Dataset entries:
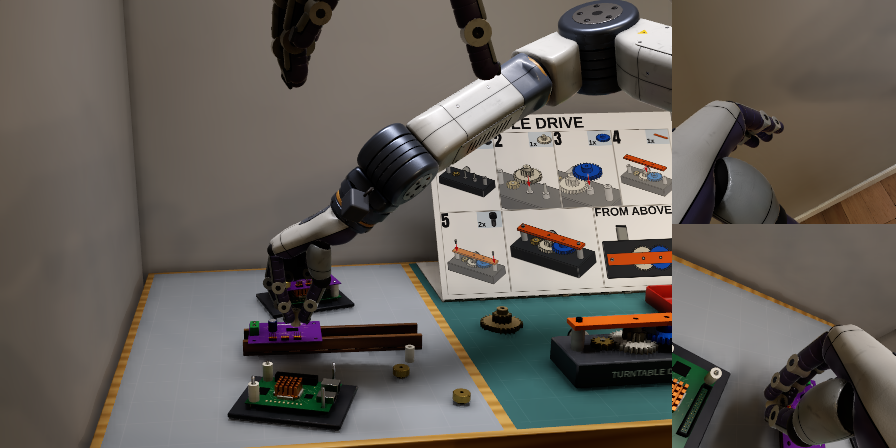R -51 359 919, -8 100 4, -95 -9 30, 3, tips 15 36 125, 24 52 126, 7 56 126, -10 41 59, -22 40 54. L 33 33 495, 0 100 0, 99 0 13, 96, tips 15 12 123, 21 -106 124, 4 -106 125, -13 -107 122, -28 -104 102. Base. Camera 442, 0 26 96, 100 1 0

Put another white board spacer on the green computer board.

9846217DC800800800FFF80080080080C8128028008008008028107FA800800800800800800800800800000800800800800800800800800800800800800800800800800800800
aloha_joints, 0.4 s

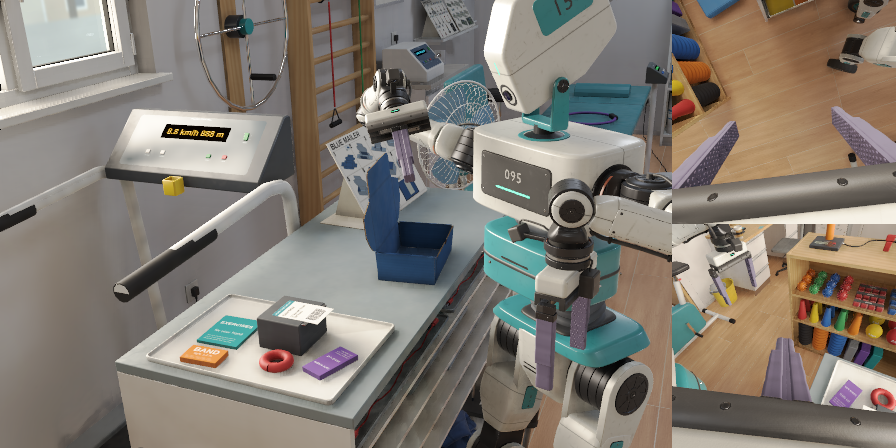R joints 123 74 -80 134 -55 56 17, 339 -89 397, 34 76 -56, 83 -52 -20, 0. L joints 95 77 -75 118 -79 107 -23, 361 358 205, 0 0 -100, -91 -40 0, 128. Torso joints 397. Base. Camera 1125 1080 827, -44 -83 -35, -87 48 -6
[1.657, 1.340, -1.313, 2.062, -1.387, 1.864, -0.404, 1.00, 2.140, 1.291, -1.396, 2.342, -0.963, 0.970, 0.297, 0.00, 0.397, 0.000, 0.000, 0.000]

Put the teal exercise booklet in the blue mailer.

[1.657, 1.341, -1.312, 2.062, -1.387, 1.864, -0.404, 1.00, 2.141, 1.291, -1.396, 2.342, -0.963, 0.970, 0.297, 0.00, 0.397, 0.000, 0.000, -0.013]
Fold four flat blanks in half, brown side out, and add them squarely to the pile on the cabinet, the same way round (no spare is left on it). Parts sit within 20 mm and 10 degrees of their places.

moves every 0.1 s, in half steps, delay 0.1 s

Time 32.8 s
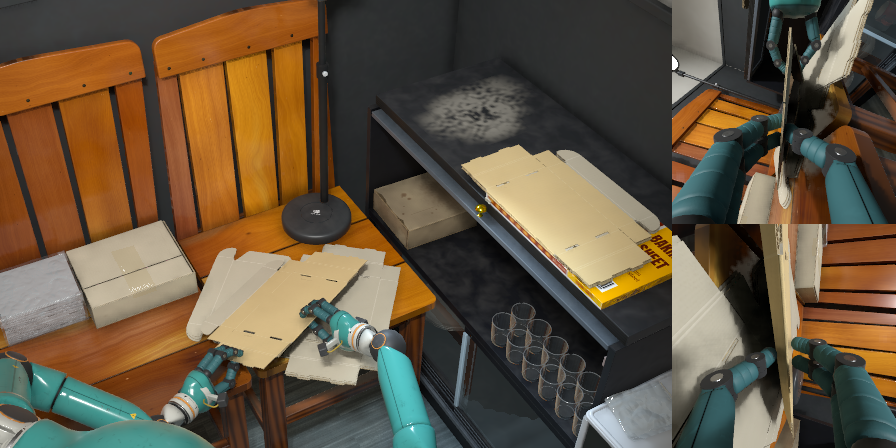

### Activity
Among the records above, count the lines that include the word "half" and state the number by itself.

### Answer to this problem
2